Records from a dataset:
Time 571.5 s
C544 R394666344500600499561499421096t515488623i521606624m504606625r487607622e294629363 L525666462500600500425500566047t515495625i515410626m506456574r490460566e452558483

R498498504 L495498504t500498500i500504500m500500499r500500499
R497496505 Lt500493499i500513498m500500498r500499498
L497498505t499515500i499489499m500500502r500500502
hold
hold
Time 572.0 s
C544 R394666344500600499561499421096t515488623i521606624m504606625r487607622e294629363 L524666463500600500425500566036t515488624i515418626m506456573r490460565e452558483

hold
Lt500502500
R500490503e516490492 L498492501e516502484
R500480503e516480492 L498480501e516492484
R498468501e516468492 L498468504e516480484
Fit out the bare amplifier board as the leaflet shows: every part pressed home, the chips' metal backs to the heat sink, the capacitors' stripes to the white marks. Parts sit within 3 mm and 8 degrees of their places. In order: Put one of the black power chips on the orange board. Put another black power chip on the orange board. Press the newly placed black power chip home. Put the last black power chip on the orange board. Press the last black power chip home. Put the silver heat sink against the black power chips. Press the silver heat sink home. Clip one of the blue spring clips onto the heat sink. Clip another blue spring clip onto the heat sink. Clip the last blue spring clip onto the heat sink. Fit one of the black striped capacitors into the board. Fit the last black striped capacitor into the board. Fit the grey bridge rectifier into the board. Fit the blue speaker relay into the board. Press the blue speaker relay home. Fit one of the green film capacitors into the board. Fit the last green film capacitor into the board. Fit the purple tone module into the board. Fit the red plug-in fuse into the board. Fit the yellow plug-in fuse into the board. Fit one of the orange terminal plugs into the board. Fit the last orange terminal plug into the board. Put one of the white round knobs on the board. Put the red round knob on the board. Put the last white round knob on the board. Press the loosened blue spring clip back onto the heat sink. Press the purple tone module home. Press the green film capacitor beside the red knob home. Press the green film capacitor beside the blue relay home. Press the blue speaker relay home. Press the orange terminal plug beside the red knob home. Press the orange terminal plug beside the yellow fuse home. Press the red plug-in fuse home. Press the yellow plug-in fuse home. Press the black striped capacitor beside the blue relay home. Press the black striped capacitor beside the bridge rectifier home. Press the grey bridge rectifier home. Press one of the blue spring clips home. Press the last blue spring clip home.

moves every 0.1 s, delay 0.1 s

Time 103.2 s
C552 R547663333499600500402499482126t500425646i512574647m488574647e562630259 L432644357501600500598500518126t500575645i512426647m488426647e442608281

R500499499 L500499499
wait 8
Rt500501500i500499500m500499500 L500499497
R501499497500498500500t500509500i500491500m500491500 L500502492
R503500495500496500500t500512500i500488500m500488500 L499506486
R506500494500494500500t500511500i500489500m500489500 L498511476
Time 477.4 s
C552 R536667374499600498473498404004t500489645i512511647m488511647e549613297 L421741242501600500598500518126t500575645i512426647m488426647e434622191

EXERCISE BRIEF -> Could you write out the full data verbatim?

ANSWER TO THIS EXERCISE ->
Time 571.5 s
C544 R394666344500600499561499421096t515488623i521606624m504606625r487607622e294629363 L525666462500600500425500566047t515495625i515410626m506456574r490460566e452558483

R498498504 L495498504t500498500i500504500m500500499r500500499
R497496505 Lt500493499i500513498m500500498r500499498
L497498505t499515500i499489499m500500502r500500502
hold
hold
Time 572.0 s
C544 R394666344500600499561499421096t515488623i521606624m504606625r487607622e294629363 L524666463500600500425500566036t515488624i515418626m506456573r490460565e452558483

hold
Lt500502500
R500490503e516490492 L498492501e516502484
R500480503e516480492 L498480501e516492484
R498468501e516468492 L498468504e516480484
Fit out the bare amplifier board as the leaflet shows: every part pressed home, the chips' metal backs to the heat sink, the capacitors' stripes to the white marks. Parts sit within 3 mm and 8 degrees of their places. In order: Put one of the black power chips on the orange board. Put another black power chip on the orange board. Press the newly placed black power chip home. Put the last black power chip on the orange board. Press the last black power chip home. Put the silver heat sink against the black power chips. Press the silver heat sink home. Clip one of the blue spring clips onto the heat sink. Clip another blue spring clip onto the heat sink. Clip the last blue spring clip onto the heat sink. Fit one of the black striped capacitors into the board. Fit the last black striped capacitor into the board. Fit the grey bridge rectifier into the board. Fit the blue speaker relay into the board. Press the blue speaker relay home. Fit one of the green film capacitors into the board. Fit the last green film capacitor into the board. Fit the purple tone module into the board. Fit the red plug-in fuse into the board. Fit the yellow plug-in fuse into the board. Fit one of the orange terminal plugs into the board. Fit the last orange terminal plug into the board. Put one of the white round knobs on the board. Put the red round knob on the board. Put the last white round knob on the board. Press the loosened blue spring clip back onto the heat sink. Press the purple tone module home. Press the green film capacitor beside the red knob home. Press the green film capacitor beside the blue relay home. Press the blue speaker relay home. Press the orange terminal plug beside the red knob home. Press the orange terminal plug beside the yellow fuse home. Press the red plug-in fuse home. Press the yellow plug-in fuse home. Press the black striped capacitor beside the blue relay home. Press the black striped capacitor beside the bridge rectifier home. Press the grey bridge rectifier home. Press one of the blue spring clips home. Press the last blue spring clip home.

moves every 0.1 s, delay 0.1 s

Time 103.2 s
C552 R547663333499600500402499482126t500425646i512574647m488574647e562630259 L432644357501600500598500518126t500575645i512426647m488426647e442608281

R500499499 L500499499
wait 8
Rt500501500i500499500m500499500 L500499497
R501499497500498500500t500509500i500491500m500491500 L500502492
R503500495500496500500t500512500i500488500m500488500 L499506486
R506500494500494500500t500511500i500489500m500489500 L498511476
Time 477.4 s
C552 R536667374499600498473498404004t500489645i512511647m488511647e549613297 L421741242501600500598500518126t500575645i512426647m488426647e434622191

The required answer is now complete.